Quantum Entanglement and the Big Bang

[atlucas]

I don't know how to shorten this question. Deep breath:

If particles that interact physically and become separated are entangled, then once this was proven through experimentation wouldn't local realism theory have to be false since the universe as we know it arose from a singularity?

I know we are unfamiliar with the physical laws at a singularity, but in that case maybe I could say just large chunks of the universe are entangled as things "cooled down" and matter formed. And I suppose the heart of my question is: wouldn't that imply that most "natural" particles - particles that exist outside of a lab - are already entangled with other, perhaps distant, particles?

 

[DrChinese]

I don't know how to shorten this question. Deep breath:

If particles that interact physically and become separated are entangled, then once this was proven through experimentation wouldn't local realism theory have to be false since the universe as we know it arose from a singularity?

Welcome to PhysicsForums, atlucas!

As you describe it, the answer is no. Those conditions alone would not be enough to disprove local realism, as this could result from local conditions even after the universe separated. You still need something like Bell's Theorem.

 

[atlucas]

Okay, the follow up question: Can multiple particles become entangled? Say if two electrons share a bonding orbital in... carbon dioxide, then they are split up in some chemical process, are those electrons still entangled? Or would they become disentangled with one another and instead entangled with their new orbital "partners?"

It is my understanding that the wave function collapses only from/after observation, so by that postulate you could entangle a series of particles with one another, observe one, and make conclusions about the states of all the others in the series, yes?

 

[ibysaiyan]

Okay, the follow up question: Can multiple particles become entangled? Say if two electrons share a bonding orbital in... carbon dioxide, then they are split up in some chemical process, are those electrons still entangled? Or would they become disentangled with one another and instead entangled with their new orbital "partners?"

It is my understanding that the wave function collapses only from/after observation, so by that postulate you could entangle a series of particles with one another, observe one, and make conclusions about the states of all the others in the series, yes?

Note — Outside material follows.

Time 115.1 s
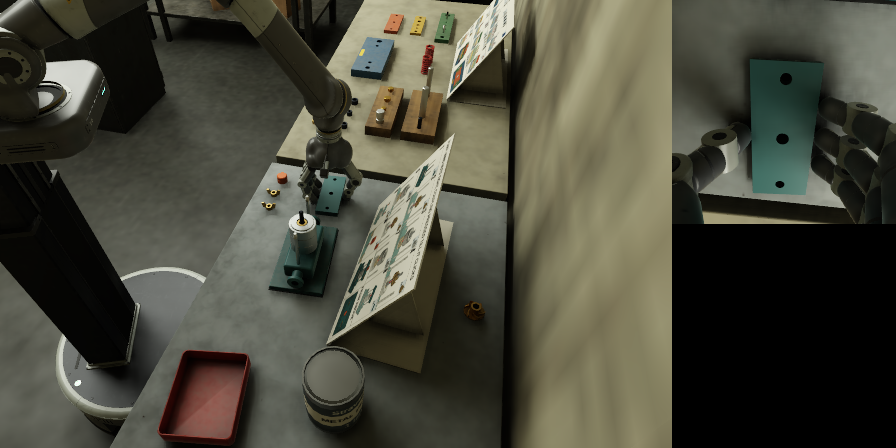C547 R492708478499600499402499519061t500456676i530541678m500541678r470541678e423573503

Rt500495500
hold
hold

I am not much knowledgeable in QM ,yet I am sure DrChinese or any other respectable users will give you an in depth answer.
However , From what I have gathered so far entanglement of photons is preferred /convenient than say an electron,due to variables involved.Often particles in decay tend be entangled due to conservation laws of physics so I don't see why it'd be wrong to make assumptions of the other 'unobserved entangled counterpart/s' since we know that conservation comes into play.

-ibysaiyan

 

[DrChinese]

Okay, the follow up question: Can multiple particles become entangled? Say if two electrons share a bonding orbital in... carbon dioxide, then they are split up in some chemical process, are those electrons still entangled? Or would they become disentangled with one another and instead entangled with their new orbital "partners?"

It is my understanding that the wave function collapses only from/after observation, so by that postulate you could entangle a series of particles with one another, observe one, and make conclusions about the states of all the others in the series, yes?

Yes, you can entangle multiple particles and this has been demonstrated. However, the result is not quite as you might expect. Assume you have 3 particles: A, B and C and these are entangled with some observable such that:

A+B+C=0

If you later find A=+1, then you now know that B+C=-1. So you do not get certain knowledge of B alone from measuring A.